Ausgabe 2/2023 (Juli 2023)

Das Aufgabenspektrum einer Datenschutz-Aufsichtsbehörde ist weit – es reicht von „großer“ (Datenschutz-)Politik bis zu Detailfragen aus dem Alltag von Verantwortlichen und Beschäftigten, Auftragsverarbeitern und betroffenen Personen. Das wird auch im 32. Tätigkeitsbericht 2022 des Bayerischen Landesbeauftragten für den Datenschutz deutlich, wenn sich der Bogen von der europäischen Datenstrategie mit zahlreichen aktuellen Rechtsetzungsvorhaben sowie der Diskussion um den europäischen Gesundheitsdatenraum (Beitrag Nr. 1.1) bis zur Auswahl Auskunftspflichtiger beim Mikrozensus spannt (Beitrag Nr. 11.2).

Der Tätigkeitsbericht zeigt, welche Früchte die aufsichtsbehördliche Praxis zu Beratungsanfragen und in Beschwerdeverfahren getragen hat – ebenso aber, in welchen Kontexten der Landesbeauftragte von sich aus aktiv geworden ist, um in Gesetzgebungsverfahren oder durch präventiv wirkende Maßnahmen, insbesondere Veröffentlichungen, auf eine weitere Verbesserung des Datenschutzniveaus in Bayern hinzuwirken. Der vorliegende Newsletter gibt einen Überblick zu den Beiträgen des Tätigkeitsberichts im Handlungsfeld „Rechtsetzung“ (1.), im kommunalen Bereich (2.) sowie über dessen Grenzen hinaus (3.).
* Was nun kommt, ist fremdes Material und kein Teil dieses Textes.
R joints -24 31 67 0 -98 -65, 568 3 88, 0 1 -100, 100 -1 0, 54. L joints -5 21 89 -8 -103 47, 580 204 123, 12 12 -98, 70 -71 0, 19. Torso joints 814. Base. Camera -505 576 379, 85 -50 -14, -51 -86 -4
Wer dann neugierig geworden ist, kann den Tätigkeitsbericht auf der Homepage des Landesbeauftragten als Printprodukt bestellen oder als PDF-Datei herunterladen (beides unter https://www.datenschutz-bayern.de/service/order.html). Außerdem steht der Tätigkeitsbericht im HTML-Format zur Verfügung (https://www.datenschutz-bayern.de/tbs/tb32.html).

Inhalt 

  1. Was gibt es aus dem Handlungsfeld „Rechtsetzung“ zu berichten?
  2. Was ist für Kommunen besonders lesenswert?
  3. Welche Themen behandelt der aktuelle Tätigkeitsbericht sonst noch?
  4. Fazit

1. Was gibt es aus dem Handlungsfeld „Rechtsetzung“ zu berichten?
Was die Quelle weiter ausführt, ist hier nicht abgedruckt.